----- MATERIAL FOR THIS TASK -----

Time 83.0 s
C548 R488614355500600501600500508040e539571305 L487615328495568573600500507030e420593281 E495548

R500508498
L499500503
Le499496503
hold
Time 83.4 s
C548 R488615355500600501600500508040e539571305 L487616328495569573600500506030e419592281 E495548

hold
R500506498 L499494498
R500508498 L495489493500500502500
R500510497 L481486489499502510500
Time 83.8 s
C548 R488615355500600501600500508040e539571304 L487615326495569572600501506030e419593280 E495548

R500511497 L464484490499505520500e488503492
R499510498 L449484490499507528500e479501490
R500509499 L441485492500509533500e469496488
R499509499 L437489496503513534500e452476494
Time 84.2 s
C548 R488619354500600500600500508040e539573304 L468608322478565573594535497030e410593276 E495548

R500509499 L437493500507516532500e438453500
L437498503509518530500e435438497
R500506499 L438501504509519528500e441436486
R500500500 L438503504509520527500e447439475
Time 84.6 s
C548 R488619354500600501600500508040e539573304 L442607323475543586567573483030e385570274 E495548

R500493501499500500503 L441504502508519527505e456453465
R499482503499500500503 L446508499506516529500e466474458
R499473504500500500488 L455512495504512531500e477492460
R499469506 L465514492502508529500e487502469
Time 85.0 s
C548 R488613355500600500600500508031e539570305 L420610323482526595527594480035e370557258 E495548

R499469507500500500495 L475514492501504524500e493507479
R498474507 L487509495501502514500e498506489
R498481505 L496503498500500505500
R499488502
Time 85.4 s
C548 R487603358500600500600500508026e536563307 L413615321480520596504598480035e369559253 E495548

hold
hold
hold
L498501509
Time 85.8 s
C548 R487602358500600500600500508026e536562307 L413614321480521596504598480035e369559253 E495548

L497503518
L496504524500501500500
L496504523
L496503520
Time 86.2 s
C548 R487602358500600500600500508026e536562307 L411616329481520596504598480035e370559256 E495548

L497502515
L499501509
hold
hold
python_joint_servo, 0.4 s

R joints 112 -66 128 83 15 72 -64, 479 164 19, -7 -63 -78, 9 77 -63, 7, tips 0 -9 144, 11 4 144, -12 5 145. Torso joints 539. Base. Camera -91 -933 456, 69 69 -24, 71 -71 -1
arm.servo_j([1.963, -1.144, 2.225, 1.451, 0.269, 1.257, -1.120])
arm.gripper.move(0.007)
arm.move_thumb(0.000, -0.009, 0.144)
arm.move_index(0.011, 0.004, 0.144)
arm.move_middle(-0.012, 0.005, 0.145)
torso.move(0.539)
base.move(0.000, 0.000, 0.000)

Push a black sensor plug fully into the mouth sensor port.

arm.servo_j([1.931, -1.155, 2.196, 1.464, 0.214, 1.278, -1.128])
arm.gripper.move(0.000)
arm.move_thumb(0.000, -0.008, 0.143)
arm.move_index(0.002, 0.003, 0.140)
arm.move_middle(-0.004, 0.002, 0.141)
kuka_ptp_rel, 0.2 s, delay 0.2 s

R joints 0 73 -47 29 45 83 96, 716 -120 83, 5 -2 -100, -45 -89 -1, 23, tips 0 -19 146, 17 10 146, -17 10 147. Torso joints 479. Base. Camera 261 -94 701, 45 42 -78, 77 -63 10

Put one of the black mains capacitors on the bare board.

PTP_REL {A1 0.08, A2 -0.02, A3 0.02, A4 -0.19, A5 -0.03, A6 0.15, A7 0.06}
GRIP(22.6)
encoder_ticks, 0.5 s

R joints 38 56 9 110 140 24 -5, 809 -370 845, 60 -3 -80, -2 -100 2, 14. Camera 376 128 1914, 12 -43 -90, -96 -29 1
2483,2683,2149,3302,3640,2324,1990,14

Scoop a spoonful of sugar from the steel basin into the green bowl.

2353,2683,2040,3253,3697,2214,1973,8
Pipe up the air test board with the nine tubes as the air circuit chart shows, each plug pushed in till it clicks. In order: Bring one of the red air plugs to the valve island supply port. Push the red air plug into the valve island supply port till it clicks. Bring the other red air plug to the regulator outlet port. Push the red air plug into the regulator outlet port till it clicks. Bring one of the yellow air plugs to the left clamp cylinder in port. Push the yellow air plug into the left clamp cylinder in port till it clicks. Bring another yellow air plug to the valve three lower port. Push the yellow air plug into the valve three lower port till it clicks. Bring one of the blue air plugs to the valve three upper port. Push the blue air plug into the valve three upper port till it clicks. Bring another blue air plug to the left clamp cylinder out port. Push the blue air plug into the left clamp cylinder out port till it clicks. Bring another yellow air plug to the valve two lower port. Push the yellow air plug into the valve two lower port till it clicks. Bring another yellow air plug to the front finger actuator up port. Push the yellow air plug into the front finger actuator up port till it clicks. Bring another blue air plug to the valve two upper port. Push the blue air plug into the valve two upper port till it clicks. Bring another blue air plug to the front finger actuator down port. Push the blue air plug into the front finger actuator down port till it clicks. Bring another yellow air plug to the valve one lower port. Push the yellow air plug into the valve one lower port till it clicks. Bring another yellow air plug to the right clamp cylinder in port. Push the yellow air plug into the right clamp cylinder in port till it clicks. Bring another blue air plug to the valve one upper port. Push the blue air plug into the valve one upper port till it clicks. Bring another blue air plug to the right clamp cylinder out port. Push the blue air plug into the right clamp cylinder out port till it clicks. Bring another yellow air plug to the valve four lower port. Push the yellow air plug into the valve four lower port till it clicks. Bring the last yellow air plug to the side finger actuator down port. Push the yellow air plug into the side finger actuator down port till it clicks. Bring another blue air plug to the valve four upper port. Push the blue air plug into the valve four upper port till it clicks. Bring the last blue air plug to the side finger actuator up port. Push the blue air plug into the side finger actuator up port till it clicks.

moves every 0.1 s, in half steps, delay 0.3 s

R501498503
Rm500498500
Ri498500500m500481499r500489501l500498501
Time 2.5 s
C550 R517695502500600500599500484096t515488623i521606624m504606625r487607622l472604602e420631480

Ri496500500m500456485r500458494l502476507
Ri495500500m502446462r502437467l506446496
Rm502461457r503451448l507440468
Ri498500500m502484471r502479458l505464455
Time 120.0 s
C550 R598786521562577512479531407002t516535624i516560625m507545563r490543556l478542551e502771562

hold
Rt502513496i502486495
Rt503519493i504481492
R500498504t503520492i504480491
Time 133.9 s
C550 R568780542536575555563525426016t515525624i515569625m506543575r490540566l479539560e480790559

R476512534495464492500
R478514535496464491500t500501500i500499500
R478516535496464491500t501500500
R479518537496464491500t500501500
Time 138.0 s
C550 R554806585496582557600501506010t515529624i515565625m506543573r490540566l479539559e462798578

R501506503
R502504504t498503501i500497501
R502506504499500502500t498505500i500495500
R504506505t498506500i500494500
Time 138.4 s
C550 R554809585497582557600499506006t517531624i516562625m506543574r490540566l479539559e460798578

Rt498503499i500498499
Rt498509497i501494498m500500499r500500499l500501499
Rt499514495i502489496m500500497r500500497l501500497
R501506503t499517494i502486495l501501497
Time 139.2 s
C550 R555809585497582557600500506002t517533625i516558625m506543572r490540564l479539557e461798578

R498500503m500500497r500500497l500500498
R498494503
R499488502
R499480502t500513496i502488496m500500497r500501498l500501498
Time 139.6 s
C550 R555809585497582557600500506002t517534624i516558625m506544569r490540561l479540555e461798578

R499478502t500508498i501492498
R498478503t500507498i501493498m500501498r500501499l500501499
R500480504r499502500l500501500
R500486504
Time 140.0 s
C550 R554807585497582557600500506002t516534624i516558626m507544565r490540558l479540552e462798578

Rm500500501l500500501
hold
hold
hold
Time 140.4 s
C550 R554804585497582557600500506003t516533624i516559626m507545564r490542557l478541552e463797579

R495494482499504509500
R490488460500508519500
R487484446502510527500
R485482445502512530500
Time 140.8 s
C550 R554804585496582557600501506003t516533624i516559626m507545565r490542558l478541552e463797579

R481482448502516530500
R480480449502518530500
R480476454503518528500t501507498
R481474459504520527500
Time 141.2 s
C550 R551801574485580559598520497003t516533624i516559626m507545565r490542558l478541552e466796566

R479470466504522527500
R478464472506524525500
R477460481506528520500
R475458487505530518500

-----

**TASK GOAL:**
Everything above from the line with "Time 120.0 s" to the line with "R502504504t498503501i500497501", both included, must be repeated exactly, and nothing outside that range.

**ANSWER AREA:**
Time 120.0 s
C550 R598786521562577512479531407002t516535624i516560625m507545563r490543556l478542551e502771562

hold
Rt502513496i502486495
Rt503519493i504481492
R500498504t503520492i504480491
Time 133.9 s
C550 R568780542536575555563525426016t515525624i515569625m506543575r490540566l479539560e480790559

R476512534495464492500
R478514535496464491500t500501500i500499500
R478516535496464491500t501500500
R479518537496464491500t500501500
Time 138.0 s
C550 R554806585496582557600501506010t515529624i515565625m506543573r490540566l479539559e462798578

R501506503
R502504504t498503501i500497501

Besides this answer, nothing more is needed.